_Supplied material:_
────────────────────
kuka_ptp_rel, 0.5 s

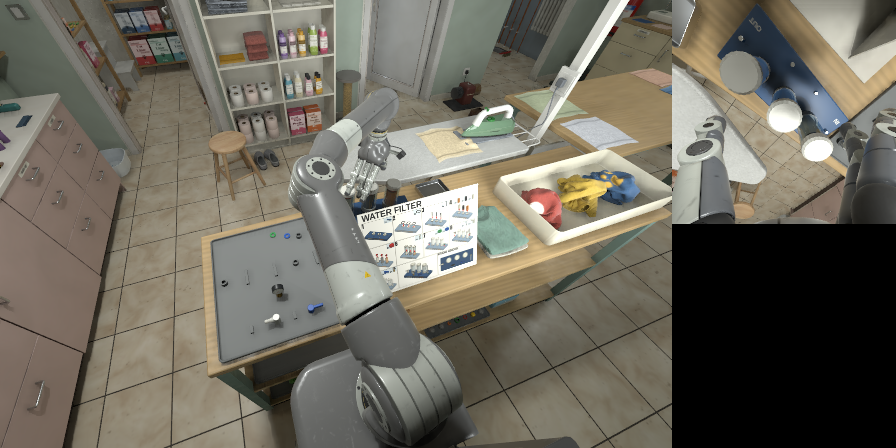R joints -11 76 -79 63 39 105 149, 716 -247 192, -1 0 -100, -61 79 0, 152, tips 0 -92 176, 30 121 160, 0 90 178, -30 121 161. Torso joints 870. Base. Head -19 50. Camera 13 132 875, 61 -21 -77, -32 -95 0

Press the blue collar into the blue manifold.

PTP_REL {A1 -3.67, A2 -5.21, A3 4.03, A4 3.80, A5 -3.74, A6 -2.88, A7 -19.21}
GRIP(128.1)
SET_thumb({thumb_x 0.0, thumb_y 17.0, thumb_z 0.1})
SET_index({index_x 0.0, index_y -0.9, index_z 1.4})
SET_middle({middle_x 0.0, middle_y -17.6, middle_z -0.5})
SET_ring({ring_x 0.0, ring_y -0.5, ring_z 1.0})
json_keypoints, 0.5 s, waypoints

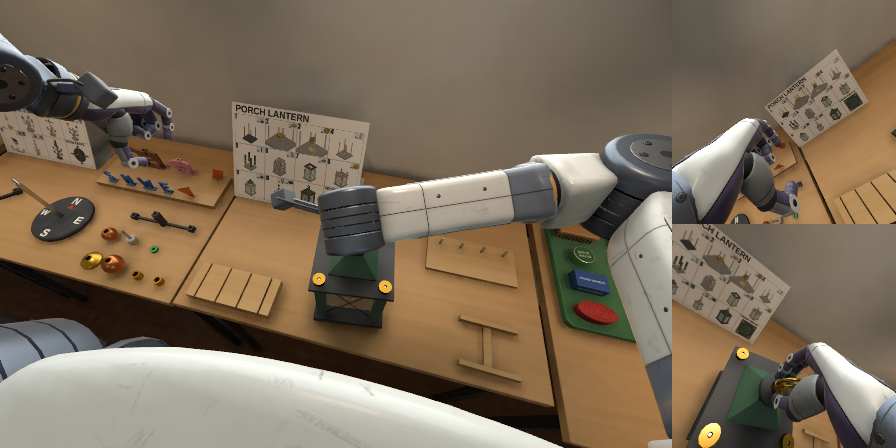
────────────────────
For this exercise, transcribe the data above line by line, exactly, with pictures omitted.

kuka_ptp_rel, 0.5 s

R joints -11 76 -79 63 39 105 149, 716 -247 192, -1 0 -100, -61 79 0, 152, tips 0 -92 176, 30 121 160, 0 90 178, -30 121 161. Torso joints 870. Base. Head -19 50. Camera 13 132 875, 61 -21 -77, -32 -95 0

Press the blue collar into the blue manifold.

PTP_REL {A1 -3.67, A2 -5.21, A3 4.03, A4 3.80, A5 -3.74, A6 -2.88, A7 -19.21}
GRIP(128.1)
SET_thumb({thumb_x 0.0, thumb_y 17.0, thumb_z 0.1})
SET_index({index_x 0.0, index_y -0.9, index_z 1.4})
SET_middle({middle_x 0.0, middle_y -17.6, middle_z -0.5})
SET_ring({ring_x 0.0, ring_y -0.5, ring_z 1.0})
json_keypoints, 0.5 s, waypoints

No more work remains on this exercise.